Spaces of Legendrian cables and Seifert fibered links
Eduardo Fernández, Hyunki Min
TL;DR
This work determines the homotopy types of spaces of Legendrian embeddings attaining maximal Thurston–Bennequin invariants, establishing a recursive description for max–tb Legendrian cables and a complete analysis for max–tb Legendrian Seifert fibered links in (S^3, ξstd). It proves that for sufficiently positive cables the space of contact structures on the knot complement is homotopy equivalent to that of the underlying knot, and it shows contractibility of contact-structure spaces for Legendrian Seifert fibrations over surfaces with boundary, yielding contractible contactomorphism groups up to the base mapping class group. The paper also demonstrates an injective h-principle for many families of Legendrian embeddings, including all max–tb Legendrian positive Seifert fibered links, via gluing-annuli techniques and π2-invariants for Legendrian loops (e.g., Kalman and Gramain type loops).
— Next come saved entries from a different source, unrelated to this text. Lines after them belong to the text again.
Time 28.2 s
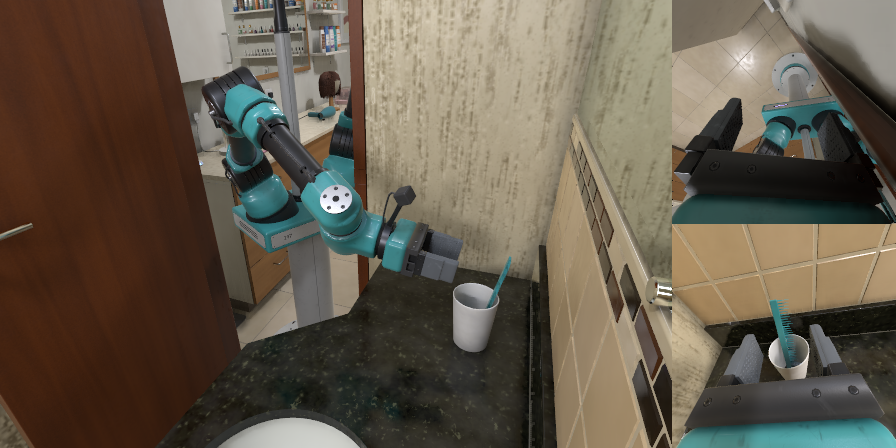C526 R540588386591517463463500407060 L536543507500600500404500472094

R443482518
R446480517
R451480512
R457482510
Collectively, these results produce infinitely many new components in the spaces of Legendrian embeddings with maximal tb, reveal precise homotopy types (involving unitary factors and pure braid groups) for Seifert-related links, and connect the Legendrian theory with the topology of knot/link complements and their contact structures. The methods integrate convex surface theory, microfibration arguments, and detailed analysis of the complement geometry, advancing understanding of flexible/rigid phenomena in Legendrian topology.
Abstract
We determine the homotopy type of the spaces of several Legendrian knots and links with the maximal Thurston--Bennequin invariant. In particular, we give a recursive formula of the homotopy type of the space of Legendrian embeddings of sufficiently positive cables, and determine the homotopy type of the space of Legendrian embeddings of Seifert fibered links, which include all torus knots and links, in the standard contact 3-sphere, except when one of the link components is a negative torus knot. In general, we prove that the space of contact structures on the complement of a sufficiently positive Legendrian cable with the maximal Thurston-Bennequin invariant is homotopy equivalent to the space of contact structures on the complement of the underlying Legendrian knot, and prove that the space of contact structures on a Legendrian Seifert fibered space over a compact oriented surface with boundary is contractible. From this result, we find infinitely many new components of the space of Legendrian embeddings in the standard contact 3-sphere that satisfy an injective h-principle. These include the spaces of Legendrian embeddings of an algebraic link with the maximal Thurston--Bennequin invariant. In particular, the inclusion of these Legendrian embedding spaces into the corresponding formal Legendrian embedding spaces is a homotopy injection.